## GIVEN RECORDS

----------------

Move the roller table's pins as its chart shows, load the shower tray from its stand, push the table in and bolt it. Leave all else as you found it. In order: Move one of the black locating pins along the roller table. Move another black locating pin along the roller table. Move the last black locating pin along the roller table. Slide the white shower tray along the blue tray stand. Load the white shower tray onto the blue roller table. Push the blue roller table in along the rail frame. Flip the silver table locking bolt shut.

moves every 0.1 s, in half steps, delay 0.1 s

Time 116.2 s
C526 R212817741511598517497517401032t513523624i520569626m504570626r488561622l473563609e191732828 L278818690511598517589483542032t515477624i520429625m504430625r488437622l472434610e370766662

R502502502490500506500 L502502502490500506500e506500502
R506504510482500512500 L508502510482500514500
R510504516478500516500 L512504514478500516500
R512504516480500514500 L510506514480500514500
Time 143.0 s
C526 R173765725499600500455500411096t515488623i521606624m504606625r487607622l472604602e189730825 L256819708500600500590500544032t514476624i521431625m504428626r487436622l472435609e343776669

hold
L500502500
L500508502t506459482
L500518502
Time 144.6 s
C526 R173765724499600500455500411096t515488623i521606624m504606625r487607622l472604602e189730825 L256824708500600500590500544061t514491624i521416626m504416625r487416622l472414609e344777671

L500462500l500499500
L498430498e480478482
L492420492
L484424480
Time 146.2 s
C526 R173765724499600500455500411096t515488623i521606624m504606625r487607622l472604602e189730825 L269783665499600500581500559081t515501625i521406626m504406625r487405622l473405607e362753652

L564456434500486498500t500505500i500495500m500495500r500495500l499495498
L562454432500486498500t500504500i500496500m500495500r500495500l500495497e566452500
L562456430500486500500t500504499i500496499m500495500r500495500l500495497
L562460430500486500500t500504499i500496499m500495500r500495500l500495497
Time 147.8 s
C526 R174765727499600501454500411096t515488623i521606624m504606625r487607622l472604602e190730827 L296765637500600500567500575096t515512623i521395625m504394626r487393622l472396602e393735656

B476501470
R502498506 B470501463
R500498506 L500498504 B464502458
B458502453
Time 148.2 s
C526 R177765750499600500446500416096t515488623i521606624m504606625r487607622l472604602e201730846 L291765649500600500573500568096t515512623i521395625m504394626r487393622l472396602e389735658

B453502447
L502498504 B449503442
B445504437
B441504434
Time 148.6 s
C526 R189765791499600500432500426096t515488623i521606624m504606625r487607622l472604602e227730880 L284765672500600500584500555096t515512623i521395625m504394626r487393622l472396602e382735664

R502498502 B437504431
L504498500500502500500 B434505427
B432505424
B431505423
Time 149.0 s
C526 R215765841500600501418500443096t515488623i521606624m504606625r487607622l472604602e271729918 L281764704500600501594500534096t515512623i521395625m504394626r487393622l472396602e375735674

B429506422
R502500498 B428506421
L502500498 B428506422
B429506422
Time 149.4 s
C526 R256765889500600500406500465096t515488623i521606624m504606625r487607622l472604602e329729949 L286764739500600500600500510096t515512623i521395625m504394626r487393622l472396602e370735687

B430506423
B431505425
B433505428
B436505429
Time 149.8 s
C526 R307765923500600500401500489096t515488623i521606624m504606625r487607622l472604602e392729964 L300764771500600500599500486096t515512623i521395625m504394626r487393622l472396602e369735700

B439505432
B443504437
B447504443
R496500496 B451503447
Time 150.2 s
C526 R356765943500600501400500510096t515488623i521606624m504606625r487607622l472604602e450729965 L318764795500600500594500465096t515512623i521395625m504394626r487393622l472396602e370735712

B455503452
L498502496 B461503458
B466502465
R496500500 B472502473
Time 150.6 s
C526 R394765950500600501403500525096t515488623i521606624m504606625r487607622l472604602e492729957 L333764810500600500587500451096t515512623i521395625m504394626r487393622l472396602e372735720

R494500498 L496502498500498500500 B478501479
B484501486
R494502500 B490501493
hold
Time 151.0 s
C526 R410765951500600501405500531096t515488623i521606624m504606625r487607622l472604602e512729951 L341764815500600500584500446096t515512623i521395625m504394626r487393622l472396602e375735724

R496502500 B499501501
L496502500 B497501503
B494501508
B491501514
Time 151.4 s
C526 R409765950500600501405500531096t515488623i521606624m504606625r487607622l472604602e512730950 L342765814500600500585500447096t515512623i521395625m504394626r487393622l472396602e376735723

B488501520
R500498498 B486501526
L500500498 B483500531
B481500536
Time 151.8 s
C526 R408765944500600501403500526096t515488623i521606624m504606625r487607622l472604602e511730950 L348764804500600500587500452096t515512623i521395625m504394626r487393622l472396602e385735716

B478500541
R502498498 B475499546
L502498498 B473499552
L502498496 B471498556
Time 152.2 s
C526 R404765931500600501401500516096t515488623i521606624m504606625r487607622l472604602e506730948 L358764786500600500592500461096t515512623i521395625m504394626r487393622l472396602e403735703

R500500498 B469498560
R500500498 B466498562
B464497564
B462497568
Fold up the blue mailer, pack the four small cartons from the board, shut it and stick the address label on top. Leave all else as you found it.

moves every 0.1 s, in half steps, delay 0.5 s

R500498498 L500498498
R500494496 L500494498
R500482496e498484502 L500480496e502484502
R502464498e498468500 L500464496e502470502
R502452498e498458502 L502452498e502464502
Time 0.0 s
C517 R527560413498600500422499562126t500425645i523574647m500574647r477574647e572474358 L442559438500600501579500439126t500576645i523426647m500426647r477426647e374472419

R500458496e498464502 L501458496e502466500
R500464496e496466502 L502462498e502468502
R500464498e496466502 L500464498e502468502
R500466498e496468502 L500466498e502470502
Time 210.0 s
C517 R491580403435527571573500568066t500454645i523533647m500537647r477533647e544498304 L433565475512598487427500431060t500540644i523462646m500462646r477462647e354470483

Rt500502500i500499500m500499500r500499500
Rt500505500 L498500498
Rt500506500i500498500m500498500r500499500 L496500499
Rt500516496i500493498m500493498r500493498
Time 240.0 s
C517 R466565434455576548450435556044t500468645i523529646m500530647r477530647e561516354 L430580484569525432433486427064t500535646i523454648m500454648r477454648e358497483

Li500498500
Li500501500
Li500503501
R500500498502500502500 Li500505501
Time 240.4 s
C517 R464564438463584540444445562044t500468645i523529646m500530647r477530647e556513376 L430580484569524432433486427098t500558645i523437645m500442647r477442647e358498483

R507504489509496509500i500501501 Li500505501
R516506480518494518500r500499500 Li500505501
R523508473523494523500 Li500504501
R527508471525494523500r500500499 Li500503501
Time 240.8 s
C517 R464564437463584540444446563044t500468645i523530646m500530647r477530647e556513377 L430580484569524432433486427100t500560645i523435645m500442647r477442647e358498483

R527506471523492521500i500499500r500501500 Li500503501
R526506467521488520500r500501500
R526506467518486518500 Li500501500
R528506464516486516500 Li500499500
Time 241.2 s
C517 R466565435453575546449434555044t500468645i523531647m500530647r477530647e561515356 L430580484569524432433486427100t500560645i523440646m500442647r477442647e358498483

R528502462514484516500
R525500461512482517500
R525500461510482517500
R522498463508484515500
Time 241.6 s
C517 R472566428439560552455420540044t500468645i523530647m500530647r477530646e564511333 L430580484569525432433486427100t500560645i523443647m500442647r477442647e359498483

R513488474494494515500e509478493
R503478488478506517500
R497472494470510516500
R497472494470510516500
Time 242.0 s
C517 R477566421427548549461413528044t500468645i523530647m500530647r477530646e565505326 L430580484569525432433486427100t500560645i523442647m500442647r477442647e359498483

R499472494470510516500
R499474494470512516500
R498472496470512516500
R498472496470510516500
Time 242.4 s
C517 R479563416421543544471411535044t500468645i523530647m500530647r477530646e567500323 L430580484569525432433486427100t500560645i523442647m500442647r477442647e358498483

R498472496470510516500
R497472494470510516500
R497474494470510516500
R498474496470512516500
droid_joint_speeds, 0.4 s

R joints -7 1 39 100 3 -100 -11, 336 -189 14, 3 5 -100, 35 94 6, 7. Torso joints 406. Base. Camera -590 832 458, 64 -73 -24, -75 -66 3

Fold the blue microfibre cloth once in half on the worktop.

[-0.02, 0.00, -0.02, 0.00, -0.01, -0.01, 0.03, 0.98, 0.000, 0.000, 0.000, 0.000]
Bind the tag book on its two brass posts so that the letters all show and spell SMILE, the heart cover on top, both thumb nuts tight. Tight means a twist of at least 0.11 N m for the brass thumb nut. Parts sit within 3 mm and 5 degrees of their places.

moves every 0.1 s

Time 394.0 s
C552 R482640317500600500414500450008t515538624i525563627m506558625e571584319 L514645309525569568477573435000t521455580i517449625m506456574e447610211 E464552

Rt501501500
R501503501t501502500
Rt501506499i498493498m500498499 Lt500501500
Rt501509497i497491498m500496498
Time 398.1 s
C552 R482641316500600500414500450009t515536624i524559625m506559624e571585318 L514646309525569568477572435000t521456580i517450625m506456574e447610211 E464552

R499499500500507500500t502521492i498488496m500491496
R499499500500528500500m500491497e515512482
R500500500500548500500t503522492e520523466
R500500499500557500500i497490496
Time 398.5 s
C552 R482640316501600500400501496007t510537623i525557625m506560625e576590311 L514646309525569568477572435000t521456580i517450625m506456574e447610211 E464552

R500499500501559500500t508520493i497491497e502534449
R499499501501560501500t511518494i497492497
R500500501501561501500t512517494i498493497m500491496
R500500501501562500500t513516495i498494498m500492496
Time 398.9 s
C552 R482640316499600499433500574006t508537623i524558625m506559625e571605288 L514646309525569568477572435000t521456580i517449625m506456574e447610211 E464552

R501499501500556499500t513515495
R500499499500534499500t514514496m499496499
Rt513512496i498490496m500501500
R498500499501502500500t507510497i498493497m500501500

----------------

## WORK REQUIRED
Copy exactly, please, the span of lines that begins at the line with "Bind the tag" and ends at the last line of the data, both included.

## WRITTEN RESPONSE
Bind the tag book on its two brass posts so that the letters all show and spell SMILE, the heart cover on top, both thumb nuts tight. Tight means a twist of at least 0.11 N m for the brass thumb nut. Parts sit within 3 mm and 5 degrees of their places.

moves every 0.1 s

Time 394.0 s
C552 R482640317500600500414500450008t515538624i525563627m506558625e571584319 L514645309525569568477573435000t521455580i517449625m506456574e447610211 E464552

Rt501501500
R501503501t501502500
Rt501506499i498493498m500498499 Lt500501500
Rt501509497i497491498m500496498
Time 398.1 s
C552 R482641316500600500414500450009t515536624i524559625m506559624e571585318 L514646309525569568477572435000t521456580i517450625m506456574e447610211 E464552

R499499500500507500500t502521492i498488496m500491496
R499499500500528500500m500491497e515512482
R500500500500548500500t503522492e520523466
R500500499500557500500i497490496
Time 398.5 s
C552 R482640316501600500400501496007t510537623i525557625m506560625e576590311 L514646309525569568477572435000t521456580i517450625m506456574e447610211 E464552

R500499500501559500500t508520493i497491497e502534449
R499499501501560501500t511518494i497492497
R500500501501561501500t512517494i498493497m500491496
R500500501501562500500t513516495i498494498m500492496
Time 398.9 s
C552 R482640316499600499433500574006t508537623i524558625m506559625e571605288 L514646309525569568477572435000t521456580i517449625m506456574e447610211 E464552

R501499501500556499500t513515495
R500499499500534499500t514514496m499496499
Rt513512496i498490496m500501500
R498500499501502500500t507510497i498493497m500501500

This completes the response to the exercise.